How to Make Your Big Data Comfortable in the Cloud

March 16, 2012 Off By David
Object Storage

Grazed from Computer Technology Review.  Author: Ian Fyfe.

Save the date: Cloud computing and big data analytics are poised for a blissful union, and it figures to be a match made in heaven…er, the cloud.

Big data, of course, is the hot trend in high-performance computing. It’s large scale, it’s often unstructured, and it’s extremely valuable for enterprises looking to make sense out of huge datasets. Cloud computing has been the darling term of the tech world for the last few years as it ushers in a new era of computing as a service, despite lingering concerns over security, availability and cost…

The scale of big data can make it an interesting partner for the cloud at first glance. With that scale comes a high complexity in managing it, and, as such, big data analytics is usually kept on local clusters of servers. The advantage of the cloud, meanwhile, is about optimizing available resources as efficiently as possible. Still, if implemented correctly, there is no reason you shouldn’t be able to combine the benefits of big data with the benefits of the cloud.
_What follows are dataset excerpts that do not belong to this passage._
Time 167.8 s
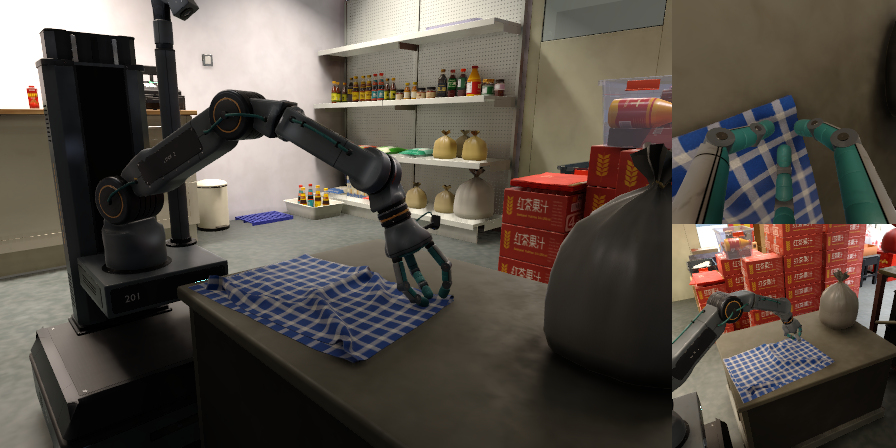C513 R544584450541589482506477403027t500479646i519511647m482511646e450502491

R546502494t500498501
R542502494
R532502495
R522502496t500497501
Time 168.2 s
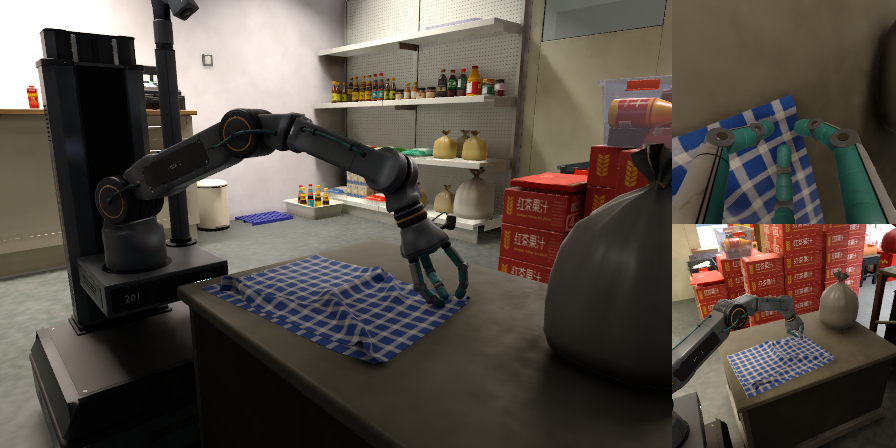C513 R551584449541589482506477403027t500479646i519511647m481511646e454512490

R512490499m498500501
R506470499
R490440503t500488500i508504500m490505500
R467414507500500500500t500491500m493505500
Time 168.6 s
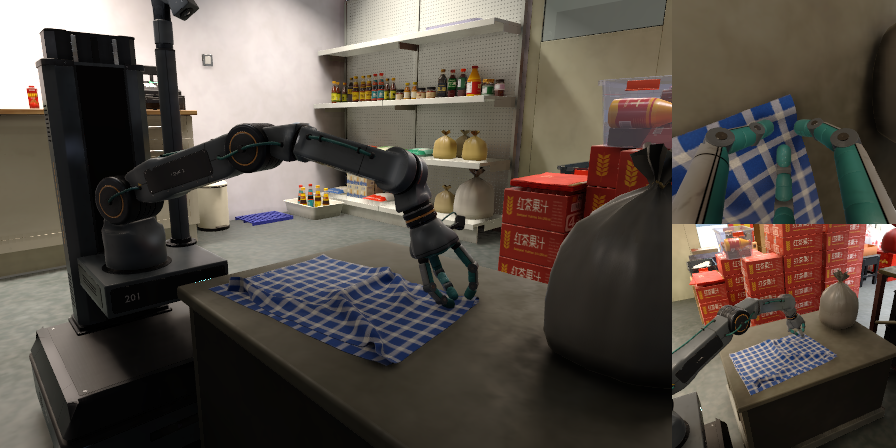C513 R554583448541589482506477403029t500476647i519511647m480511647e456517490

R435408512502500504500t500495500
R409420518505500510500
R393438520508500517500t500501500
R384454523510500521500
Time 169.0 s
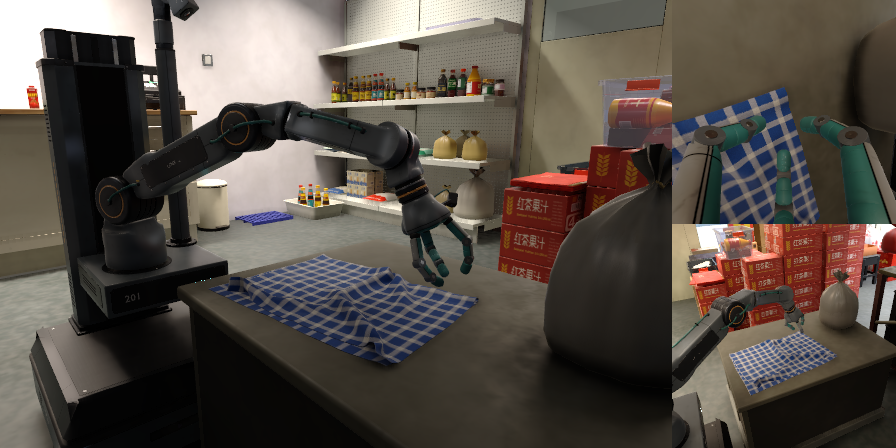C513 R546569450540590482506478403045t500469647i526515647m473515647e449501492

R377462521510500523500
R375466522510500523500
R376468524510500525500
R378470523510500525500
Harnessing the power of big data in the cloud through business analytics doesn’t need to be tricky, but there are some specific strategies for making sure your enterprise is set up for optimal efficiency (and maximum ease-of-use). There are requirements for both big data and the cloud, that, when added together, can put an enterprise ahead of the curve in how it accesses, analyzes and improves its business operations, based on big data.
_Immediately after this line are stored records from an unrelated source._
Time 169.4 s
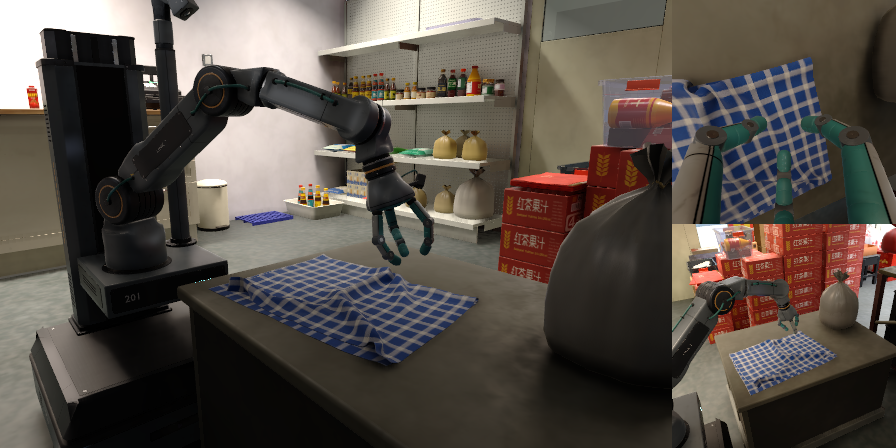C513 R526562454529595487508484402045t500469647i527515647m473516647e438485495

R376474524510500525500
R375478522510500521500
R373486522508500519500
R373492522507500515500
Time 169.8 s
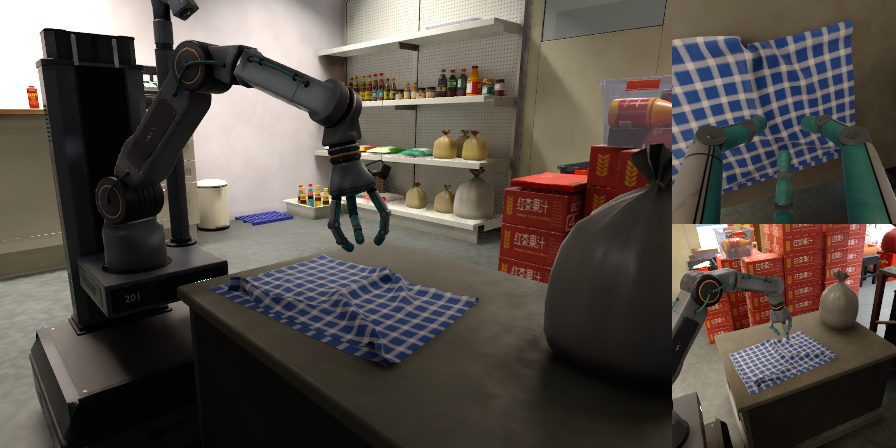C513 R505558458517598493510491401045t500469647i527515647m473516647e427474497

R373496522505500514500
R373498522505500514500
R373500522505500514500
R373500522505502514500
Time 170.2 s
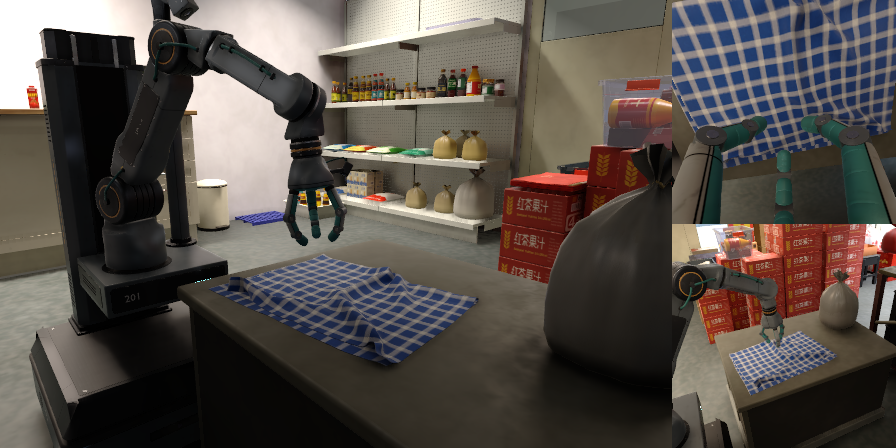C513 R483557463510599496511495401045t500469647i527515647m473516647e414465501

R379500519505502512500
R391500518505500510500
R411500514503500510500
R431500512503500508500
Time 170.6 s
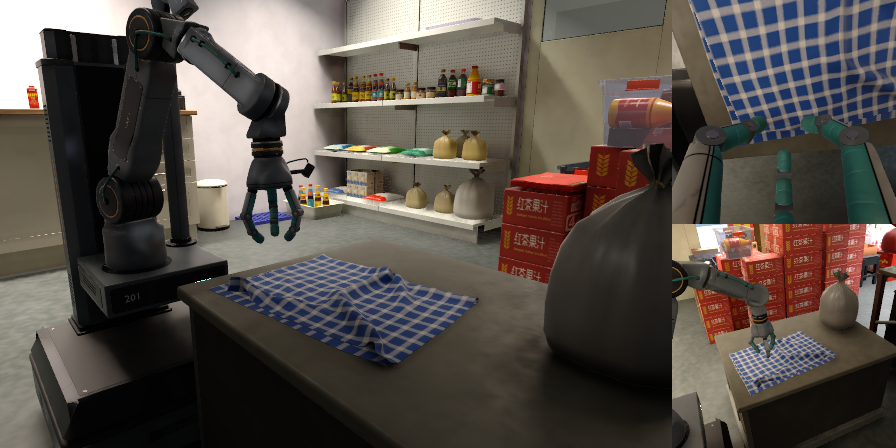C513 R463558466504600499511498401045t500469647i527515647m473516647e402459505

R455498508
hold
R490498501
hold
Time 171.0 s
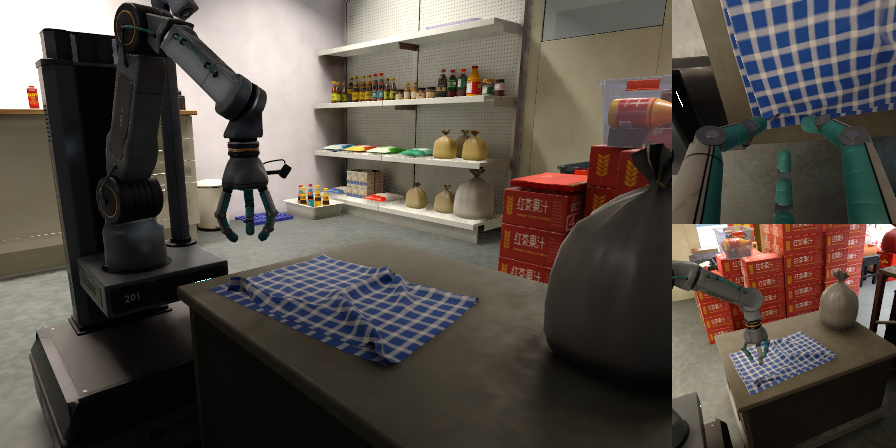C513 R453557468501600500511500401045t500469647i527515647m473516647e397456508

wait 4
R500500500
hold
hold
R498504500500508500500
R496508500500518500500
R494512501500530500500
First, let’s focus on the three things your big data business analytics tool must have:

  1. The ability to connect: Use a business analytics tool that can connect – natively – to all of the leading big data sources, such as Hadoop and NoSQL stores.
  2. The ability to manage: Make sure that tool can effectively manage and orchestrate big data tasks as well as traditional IT tasks.
  3. The ability to integrate: Rarely does data for analytics come from a single source. A business analytics tool is only as good as its data integration capabilities; data will need to be efficiently integrated between traditional relational databases and non-traditional big data stores, such as Hadoop and NoSQL databases.
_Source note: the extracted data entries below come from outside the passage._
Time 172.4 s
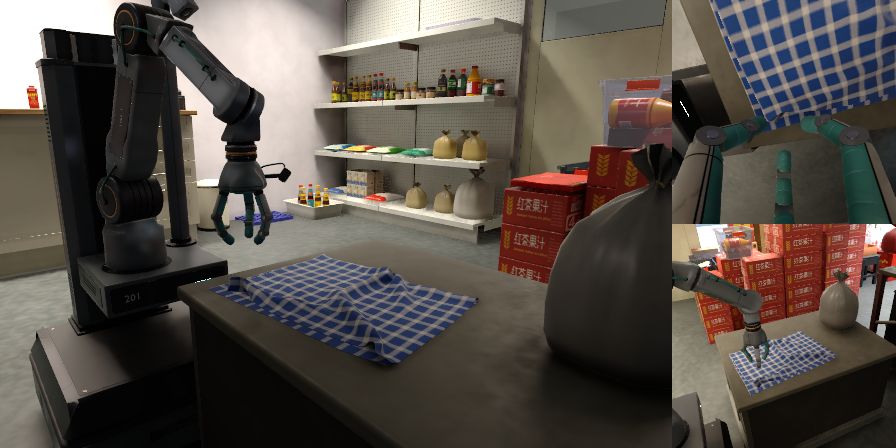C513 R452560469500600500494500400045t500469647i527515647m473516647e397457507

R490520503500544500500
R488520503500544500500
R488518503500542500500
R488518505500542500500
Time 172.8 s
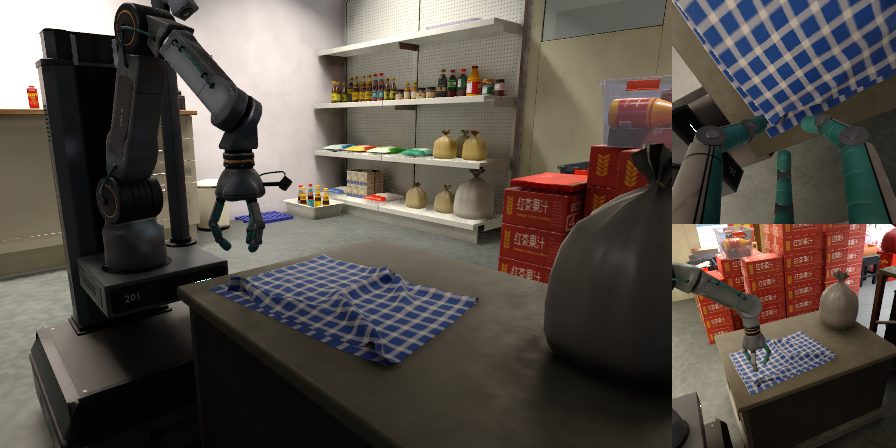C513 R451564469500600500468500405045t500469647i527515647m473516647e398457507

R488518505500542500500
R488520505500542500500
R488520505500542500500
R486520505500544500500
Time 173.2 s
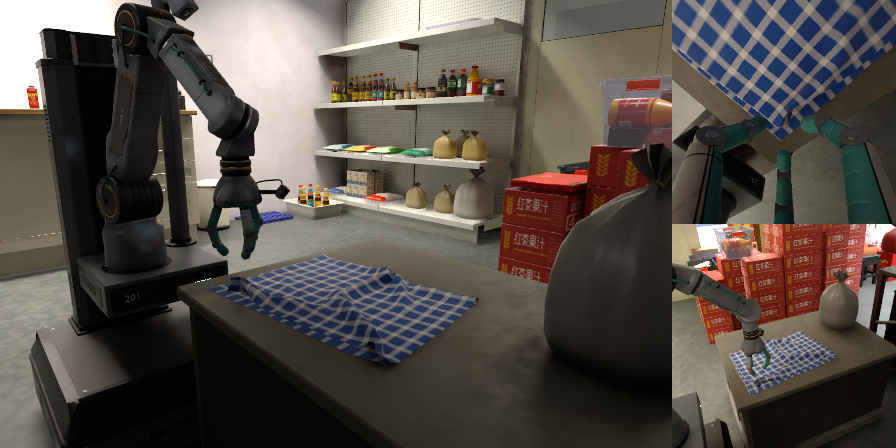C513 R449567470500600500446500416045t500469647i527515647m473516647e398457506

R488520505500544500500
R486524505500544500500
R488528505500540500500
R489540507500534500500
Your cloud requirements for big data business analytics are just as important. The main benefits of the cloud are elasticity, the ability to pay-as-you-go and not needing to manage the hardware on-premise. For example, a media company during normal times is able to meet its data processing needs using its own on-premise private cluster of 50 servers. However, around the time of major events such as the Super Bowl or FIFA World Cup, the volume of advertising impressions data needing to be processed may increase by 8-10x, so they can spill-up by temporarily adding another 200 servers in a public cloud, such as Amazon Web Services. Here are three things your big data analytics tool should be and have to run successfully in the cloud:

  1. Cloud provider agnostic: Look for an analytic tool that can be run on any cloud service, public or private.
  2. Elastic: Make sure it is quick and easy to add computing resources at times of peak load, and reduce costs by reducing resources during normal times.
  3. Data communications bandwidth: Make sure you have the data communications pipes in place to efficiently move that raw big data up into the cloud. Chances are your big data sources – for example, web logs – are already in the cloud, in which case this might be as simple as copying the big data files from one cloud provider service to another.

In conclusion, the union of big data and the cloud is a strong one, if done effectively and efficiently. Big data provides the storage and data processing muscle to manage and analyze vast lakes of data, while the cloud provides pay-as-you-go and elastic computing resources ‘in the sky’ that can grow and shrink as your big data analytics needs change from week to week. Truly a blissful union.